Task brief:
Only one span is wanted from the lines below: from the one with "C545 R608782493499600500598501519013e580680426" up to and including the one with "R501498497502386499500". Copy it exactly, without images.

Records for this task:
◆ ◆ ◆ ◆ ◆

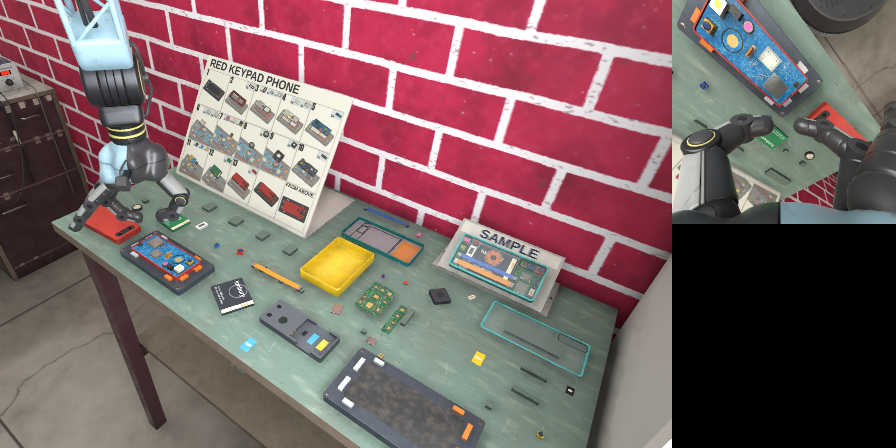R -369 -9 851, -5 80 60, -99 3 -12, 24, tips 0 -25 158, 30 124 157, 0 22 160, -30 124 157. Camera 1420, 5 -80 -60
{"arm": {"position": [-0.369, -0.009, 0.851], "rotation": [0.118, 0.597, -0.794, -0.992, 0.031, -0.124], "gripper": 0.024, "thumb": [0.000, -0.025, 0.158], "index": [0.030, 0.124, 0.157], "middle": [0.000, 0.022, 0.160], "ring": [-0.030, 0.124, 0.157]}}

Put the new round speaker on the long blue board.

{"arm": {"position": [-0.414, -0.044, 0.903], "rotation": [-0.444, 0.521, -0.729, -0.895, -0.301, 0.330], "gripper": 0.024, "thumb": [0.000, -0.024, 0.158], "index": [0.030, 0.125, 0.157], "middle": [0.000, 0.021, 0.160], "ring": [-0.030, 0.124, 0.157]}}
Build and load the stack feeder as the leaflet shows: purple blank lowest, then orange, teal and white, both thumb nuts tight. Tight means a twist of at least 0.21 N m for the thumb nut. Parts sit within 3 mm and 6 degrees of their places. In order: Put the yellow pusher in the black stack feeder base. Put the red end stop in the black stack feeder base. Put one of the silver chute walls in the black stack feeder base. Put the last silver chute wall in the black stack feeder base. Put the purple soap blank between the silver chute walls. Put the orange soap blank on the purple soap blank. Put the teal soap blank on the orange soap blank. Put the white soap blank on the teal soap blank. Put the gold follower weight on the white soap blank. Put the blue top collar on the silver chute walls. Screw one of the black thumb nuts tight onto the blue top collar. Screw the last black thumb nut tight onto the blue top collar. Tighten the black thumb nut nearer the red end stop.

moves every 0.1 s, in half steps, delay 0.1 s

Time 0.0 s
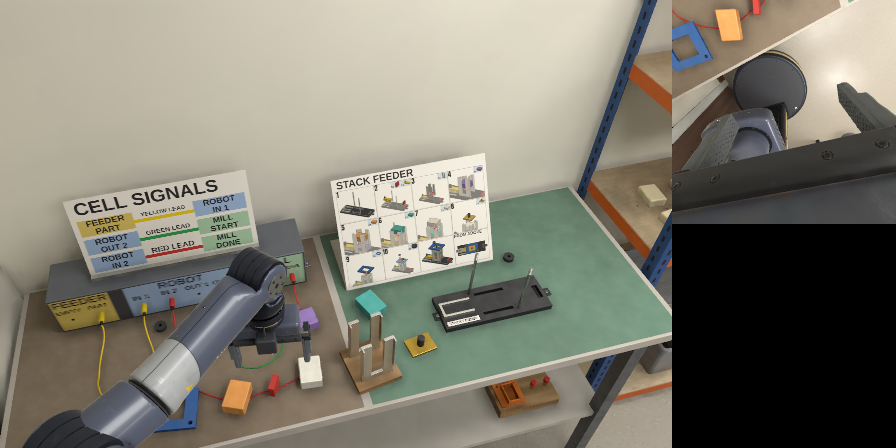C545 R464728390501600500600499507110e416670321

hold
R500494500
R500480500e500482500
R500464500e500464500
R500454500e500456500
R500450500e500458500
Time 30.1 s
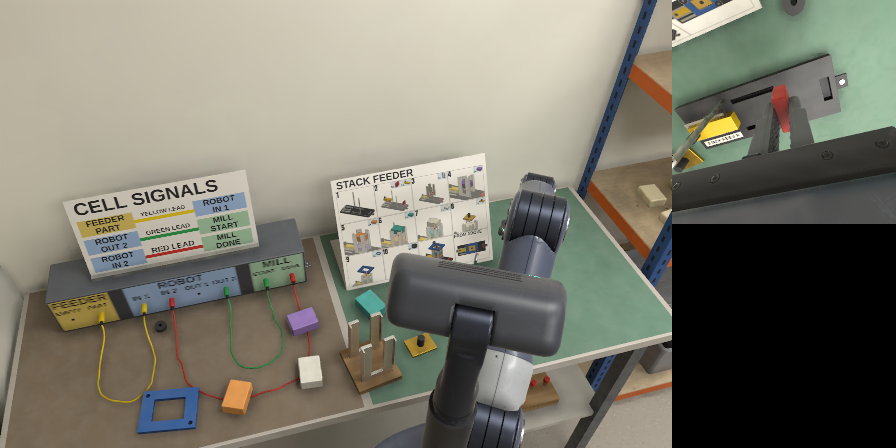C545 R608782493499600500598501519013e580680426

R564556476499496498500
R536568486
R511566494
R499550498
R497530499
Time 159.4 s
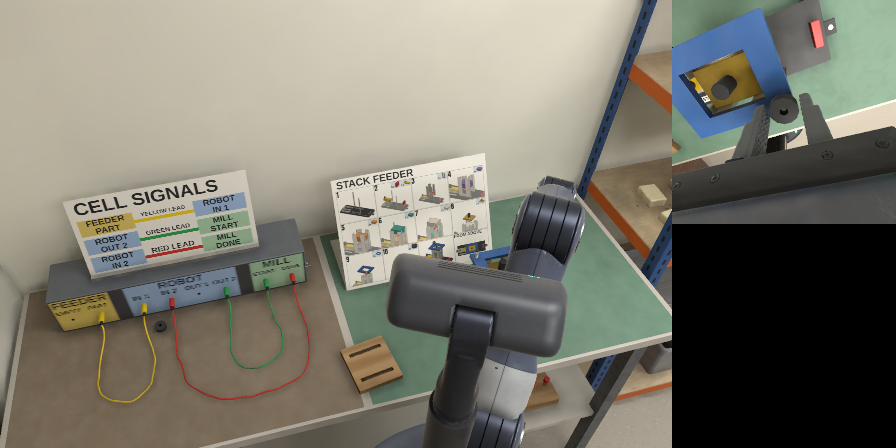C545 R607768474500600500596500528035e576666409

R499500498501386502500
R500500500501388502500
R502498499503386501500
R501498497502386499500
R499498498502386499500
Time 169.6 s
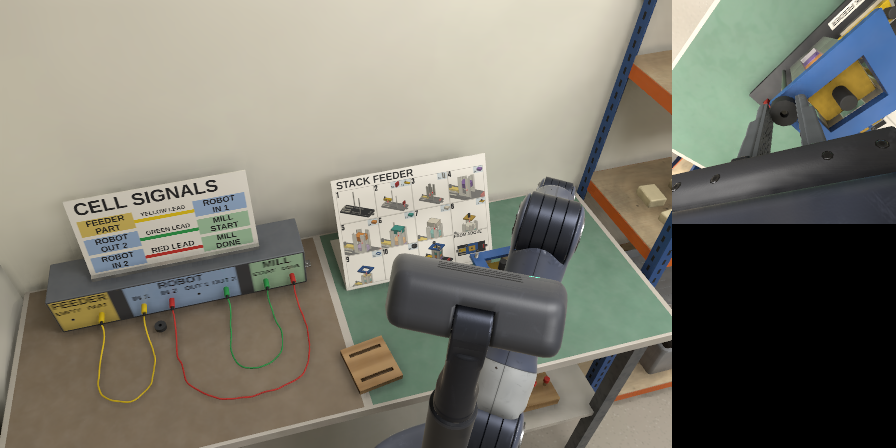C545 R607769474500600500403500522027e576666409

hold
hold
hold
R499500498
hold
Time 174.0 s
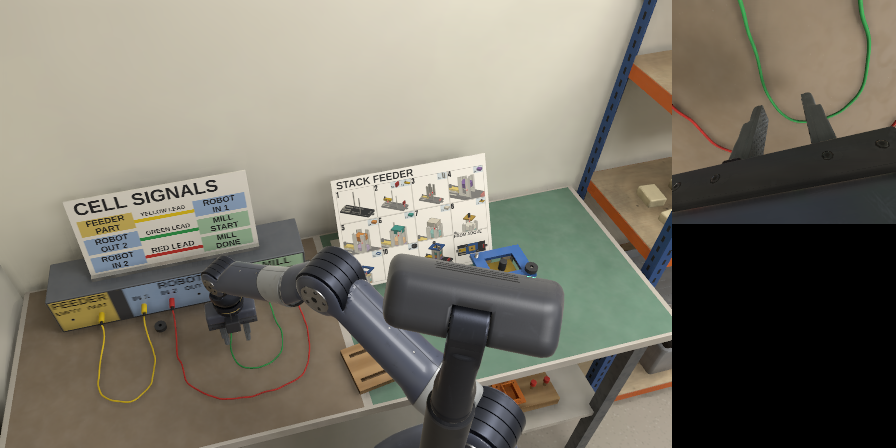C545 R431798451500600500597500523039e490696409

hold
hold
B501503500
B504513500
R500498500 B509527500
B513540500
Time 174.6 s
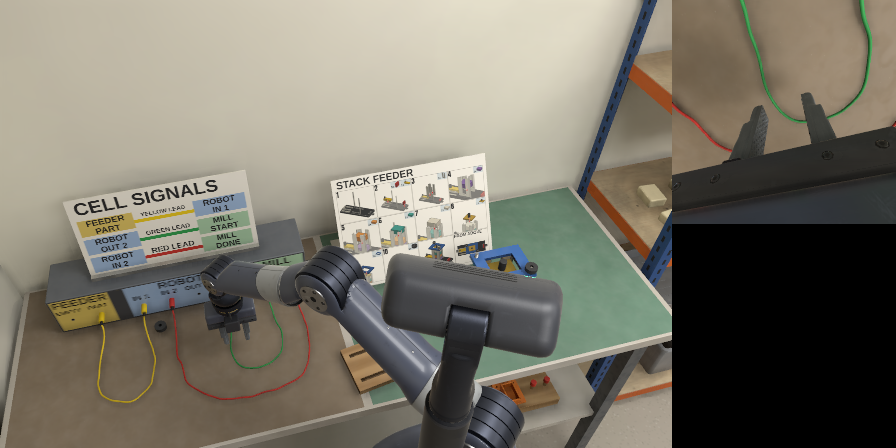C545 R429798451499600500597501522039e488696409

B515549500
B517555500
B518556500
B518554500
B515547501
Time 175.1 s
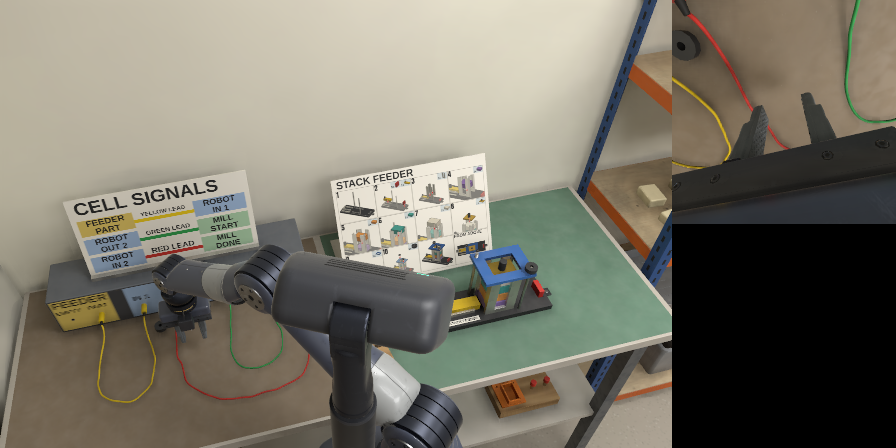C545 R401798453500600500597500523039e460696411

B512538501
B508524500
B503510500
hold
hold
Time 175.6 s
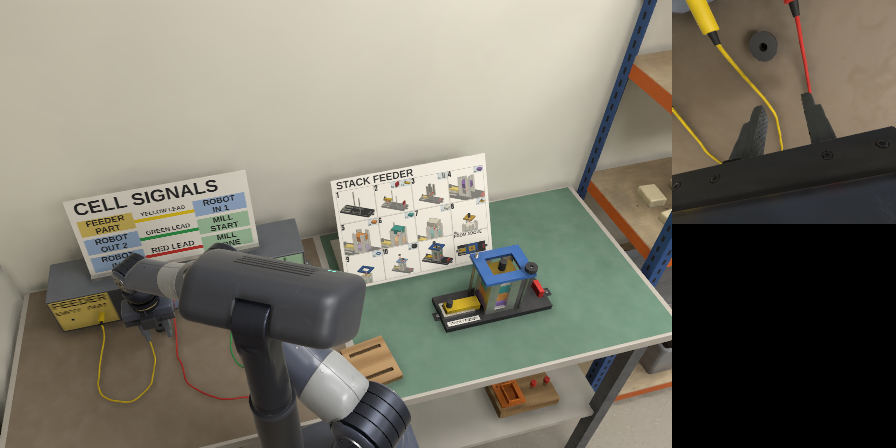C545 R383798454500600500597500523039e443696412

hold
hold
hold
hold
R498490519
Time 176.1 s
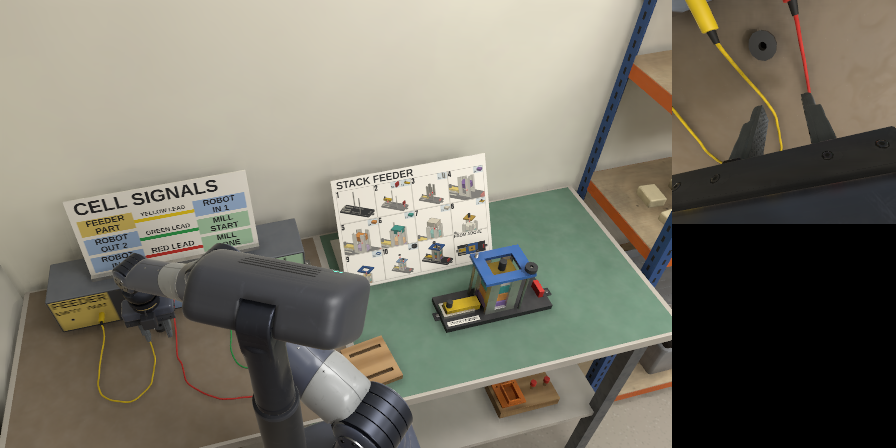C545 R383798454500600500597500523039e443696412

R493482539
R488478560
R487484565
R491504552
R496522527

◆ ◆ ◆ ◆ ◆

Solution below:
C545 R608782493499600500598501519013e580680426

R564556476499496498500
R536568486
R511566494
R499550498
R497530499
Time 159.4 s
C545 R607768474500600500596500528035e576666409

R499500498501386502500
R500500500501388502500
R502498499503386501500
R501498497502386499500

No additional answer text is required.